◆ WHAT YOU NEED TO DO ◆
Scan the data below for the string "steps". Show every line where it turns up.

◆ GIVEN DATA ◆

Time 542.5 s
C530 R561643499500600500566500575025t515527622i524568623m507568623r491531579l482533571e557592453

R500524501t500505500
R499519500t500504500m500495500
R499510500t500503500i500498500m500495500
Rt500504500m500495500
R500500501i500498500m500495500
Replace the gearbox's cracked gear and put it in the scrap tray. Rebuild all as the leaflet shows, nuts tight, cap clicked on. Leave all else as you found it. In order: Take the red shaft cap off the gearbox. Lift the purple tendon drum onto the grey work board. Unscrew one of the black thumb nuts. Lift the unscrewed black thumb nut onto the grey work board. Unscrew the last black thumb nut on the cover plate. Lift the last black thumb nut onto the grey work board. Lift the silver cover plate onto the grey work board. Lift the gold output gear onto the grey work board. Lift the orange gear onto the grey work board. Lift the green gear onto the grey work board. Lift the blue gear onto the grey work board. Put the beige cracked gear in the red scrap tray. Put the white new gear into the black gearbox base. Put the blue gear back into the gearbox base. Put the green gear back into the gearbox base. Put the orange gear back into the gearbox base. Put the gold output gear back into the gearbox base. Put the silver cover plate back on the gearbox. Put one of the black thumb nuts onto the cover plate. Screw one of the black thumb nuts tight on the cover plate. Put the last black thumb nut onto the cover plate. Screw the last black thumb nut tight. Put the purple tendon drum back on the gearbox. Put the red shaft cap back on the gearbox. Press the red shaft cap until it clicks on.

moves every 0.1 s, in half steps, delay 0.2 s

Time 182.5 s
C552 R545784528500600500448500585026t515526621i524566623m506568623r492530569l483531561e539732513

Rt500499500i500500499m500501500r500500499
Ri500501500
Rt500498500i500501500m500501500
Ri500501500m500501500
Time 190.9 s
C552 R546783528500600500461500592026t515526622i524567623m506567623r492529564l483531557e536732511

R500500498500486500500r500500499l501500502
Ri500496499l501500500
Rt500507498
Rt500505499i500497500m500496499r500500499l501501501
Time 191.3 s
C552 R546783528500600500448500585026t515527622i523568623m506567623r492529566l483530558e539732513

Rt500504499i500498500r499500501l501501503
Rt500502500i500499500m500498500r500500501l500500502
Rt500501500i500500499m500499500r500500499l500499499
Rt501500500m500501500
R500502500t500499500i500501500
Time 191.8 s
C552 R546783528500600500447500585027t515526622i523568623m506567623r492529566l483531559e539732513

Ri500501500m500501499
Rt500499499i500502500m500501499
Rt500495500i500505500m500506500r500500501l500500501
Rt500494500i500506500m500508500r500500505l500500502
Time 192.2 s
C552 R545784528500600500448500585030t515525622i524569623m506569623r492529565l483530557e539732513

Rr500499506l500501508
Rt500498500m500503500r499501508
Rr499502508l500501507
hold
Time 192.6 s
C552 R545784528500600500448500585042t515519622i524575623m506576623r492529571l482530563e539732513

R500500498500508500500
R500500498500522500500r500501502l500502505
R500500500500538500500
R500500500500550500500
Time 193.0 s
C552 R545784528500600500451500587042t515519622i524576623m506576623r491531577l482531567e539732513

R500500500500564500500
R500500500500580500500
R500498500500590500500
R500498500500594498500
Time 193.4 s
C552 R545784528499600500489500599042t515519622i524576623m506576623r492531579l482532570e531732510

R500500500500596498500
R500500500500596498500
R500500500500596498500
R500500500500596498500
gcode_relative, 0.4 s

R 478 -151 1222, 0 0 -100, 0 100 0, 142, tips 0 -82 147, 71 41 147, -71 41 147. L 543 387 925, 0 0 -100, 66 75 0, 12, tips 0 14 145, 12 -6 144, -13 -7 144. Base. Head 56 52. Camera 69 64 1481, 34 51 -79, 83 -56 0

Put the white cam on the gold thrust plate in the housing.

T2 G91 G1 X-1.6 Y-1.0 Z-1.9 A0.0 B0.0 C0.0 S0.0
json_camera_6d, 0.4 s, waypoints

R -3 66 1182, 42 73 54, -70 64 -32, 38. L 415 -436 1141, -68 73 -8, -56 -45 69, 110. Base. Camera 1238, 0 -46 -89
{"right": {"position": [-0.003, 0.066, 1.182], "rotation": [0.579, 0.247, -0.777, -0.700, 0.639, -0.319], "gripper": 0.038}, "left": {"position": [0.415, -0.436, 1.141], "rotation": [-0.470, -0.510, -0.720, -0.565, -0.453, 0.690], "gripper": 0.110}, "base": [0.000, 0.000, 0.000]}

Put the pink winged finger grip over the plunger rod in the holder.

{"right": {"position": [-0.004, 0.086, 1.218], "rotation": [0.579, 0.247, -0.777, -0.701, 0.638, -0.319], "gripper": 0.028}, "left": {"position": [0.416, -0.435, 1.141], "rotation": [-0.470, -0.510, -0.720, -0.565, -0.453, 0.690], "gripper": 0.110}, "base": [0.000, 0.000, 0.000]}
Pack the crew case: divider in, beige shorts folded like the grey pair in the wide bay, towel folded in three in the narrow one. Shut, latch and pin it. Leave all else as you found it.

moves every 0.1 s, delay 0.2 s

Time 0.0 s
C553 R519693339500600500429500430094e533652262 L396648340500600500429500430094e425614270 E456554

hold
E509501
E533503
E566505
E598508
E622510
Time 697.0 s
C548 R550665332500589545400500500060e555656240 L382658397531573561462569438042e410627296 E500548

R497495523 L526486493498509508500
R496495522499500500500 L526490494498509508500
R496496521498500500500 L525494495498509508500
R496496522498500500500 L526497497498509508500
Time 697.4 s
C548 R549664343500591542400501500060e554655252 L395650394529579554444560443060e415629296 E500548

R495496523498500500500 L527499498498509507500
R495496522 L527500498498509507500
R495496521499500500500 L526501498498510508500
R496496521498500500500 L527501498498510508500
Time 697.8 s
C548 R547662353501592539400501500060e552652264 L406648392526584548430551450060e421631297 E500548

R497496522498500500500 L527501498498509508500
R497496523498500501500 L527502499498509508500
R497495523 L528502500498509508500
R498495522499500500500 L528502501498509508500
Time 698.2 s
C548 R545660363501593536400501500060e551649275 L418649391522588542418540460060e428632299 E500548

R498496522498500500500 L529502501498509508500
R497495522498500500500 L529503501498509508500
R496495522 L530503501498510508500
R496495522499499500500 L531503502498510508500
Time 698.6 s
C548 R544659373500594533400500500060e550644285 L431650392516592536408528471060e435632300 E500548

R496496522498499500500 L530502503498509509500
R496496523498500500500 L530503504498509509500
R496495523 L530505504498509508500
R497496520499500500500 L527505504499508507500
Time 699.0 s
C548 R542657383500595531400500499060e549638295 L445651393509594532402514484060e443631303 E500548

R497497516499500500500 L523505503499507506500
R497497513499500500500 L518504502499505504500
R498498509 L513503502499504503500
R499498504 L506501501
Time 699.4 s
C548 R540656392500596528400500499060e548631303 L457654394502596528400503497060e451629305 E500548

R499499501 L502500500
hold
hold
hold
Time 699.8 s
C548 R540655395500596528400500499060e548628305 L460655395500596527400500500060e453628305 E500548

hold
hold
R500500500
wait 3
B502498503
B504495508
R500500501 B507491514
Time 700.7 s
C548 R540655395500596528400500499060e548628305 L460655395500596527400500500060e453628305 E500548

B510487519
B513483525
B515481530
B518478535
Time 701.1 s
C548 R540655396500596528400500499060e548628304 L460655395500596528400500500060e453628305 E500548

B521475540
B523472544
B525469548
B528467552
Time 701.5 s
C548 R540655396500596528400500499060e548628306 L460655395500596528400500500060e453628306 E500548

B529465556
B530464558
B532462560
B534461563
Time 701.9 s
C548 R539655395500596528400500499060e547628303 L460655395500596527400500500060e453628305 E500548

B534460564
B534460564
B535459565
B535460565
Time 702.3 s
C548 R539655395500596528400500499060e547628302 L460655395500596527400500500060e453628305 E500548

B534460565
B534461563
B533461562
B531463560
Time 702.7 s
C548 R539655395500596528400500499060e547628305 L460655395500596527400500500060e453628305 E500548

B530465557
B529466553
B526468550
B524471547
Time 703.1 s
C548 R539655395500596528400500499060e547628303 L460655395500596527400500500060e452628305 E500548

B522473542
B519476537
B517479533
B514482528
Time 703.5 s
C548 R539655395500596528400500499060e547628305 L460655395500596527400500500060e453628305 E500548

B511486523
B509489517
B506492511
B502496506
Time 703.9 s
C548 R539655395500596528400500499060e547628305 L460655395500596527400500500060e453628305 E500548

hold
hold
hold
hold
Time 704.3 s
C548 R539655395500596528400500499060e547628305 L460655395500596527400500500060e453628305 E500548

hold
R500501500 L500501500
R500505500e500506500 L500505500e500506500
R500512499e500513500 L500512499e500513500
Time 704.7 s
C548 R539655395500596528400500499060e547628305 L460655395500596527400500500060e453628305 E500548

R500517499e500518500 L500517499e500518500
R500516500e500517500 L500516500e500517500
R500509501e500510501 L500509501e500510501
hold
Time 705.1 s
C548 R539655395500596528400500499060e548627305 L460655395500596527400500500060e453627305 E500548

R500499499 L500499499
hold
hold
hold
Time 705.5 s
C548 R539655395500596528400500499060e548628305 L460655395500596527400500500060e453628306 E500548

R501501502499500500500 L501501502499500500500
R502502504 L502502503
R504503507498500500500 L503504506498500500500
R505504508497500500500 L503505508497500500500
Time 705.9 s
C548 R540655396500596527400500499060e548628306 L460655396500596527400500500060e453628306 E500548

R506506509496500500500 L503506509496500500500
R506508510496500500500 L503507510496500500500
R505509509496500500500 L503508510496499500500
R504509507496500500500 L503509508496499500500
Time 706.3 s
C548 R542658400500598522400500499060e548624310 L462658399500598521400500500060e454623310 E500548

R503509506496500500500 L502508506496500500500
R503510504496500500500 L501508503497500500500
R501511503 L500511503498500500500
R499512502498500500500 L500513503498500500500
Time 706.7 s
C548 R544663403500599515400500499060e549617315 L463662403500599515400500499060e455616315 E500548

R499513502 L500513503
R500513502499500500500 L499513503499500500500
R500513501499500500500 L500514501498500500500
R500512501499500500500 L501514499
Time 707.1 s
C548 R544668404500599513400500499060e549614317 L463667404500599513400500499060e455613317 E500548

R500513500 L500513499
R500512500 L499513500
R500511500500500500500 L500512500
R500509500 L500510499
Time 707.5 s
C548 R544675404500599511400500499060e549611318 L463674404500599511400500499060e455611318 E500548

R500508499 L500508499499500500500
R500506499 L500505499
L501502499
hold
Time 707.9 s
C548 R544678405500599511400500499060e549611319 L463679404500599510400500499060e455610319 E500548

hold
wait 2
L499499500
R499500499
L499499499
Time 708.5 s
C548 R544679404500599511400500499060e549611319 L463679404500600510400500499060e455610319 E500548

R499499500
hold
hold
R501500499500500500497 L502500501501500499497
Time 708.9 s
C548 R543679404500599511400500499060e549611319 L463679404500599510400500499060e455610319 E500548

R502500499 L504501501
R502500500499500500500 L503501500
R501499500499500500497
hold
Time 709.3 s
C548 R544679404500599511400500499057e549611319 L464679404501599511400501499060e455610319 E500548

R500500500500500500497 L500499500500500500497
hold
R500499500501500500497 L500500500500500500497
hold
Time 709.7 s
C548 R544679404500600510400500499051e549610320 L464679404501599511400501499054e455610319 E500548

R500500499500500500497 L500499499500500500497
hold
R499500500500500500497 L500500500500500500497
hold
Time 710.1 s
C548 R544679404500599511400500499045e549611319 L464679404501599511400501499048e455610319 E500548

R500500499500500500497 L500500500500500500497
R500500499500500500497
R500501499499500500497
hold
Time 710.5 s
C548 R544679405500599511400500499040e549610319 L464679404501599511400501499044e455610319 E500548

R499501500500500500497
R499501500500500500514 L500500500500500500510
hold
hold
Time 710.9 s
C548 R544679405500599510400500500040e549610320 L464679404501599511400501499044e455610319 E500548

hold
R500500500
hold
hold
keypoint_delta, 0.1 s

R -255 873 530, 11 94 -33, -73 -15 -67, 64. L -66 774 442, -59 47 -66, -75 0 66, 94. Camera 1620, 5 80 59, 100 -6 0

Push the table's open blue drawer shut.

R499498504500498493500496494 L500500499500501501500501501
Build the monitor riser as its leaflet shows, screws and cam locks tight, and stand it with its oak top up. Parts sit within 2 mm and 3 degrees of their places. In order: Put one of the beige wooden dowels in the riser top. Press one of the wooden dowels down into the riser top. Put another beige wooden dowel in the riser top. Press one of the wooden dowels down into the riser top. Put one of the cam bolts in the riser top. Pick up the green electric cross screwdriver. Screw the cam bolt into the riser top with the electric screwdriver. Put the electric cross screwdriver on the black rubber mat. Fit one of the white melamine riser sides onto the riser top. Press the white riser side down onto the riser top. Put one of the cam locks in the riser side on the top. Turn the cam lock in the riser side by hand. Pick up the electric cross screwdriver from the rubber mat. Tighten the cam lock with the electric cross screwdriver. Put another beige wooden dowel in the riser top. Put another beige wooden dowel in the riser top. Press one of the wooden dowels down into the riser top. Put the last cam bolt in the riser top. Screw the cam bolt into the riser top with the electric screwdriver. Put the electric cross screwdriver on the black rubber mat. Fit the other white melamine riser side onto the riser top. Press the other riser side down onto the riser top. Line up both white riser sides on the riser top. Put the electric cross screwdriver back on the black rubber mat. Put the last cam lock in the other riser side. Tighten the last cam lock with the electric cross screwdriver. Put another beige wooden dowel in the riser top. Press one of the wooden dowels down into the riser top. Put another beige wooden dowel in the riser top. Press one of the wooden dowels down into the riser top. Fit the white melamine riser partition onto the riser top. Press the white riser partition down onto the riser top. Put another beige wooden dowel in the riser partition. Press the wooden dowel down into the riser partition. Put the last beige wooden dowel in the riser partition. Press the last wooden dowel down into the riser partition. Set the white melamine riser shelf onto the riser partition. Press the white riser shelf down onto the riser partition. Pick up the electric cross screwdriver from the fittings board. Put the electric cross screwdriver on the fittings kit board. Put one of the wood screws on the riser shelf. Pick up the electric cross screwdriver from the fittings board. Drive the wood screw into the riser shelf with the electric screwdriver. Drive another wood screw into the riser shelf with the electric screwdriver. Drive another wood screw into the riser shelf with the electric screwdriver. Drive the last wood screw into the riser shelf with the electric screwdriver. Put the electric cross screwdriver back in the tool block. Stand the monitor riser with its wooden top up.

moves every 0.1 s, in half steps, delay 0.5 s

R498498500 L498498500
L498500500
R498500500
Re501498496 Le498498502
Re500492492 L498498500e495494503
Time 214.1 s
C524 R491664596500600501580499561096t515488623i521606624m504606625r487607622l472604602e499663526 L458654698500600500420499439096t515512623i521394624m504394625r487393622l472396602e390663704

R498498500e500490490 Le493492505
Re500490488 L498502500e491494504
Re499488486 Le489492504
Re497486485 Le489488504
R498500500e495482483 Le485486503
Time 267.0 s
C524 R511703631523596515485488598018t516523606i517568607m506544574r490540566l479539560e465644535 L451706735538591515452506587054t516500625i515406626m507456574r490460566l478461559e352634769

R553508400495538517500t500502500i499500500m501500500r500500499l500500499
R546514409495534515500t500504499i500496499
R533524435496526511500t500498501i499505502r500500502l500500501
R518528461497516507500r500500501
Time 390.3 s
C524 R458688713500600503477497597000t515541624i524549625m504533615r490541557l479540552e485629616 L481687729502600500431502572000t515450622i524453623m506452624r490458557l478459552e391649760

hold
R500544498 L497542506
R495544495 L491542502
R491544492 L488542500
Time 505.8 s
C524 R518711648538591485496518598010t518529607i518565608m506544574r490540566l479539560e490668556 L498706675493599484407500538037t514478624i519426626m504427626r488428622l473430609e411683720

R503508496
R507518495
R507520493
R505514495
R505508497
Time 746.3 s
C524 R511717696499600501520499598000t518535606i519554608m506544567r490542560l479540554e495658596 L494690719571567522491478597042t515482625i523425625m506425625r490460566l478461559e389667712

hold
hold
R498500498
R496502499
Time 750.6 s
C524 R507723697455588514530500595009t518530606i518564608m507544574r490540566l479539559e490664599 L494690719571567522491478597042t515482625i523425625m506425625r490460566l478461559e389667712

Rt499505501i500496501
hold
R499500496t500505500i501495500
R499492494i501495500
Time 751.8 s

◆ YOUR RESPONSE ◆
moves every 0.1 s, in half steps, delay 0.2 s
moves every 0.1 s, in half steps, delay 0.5 s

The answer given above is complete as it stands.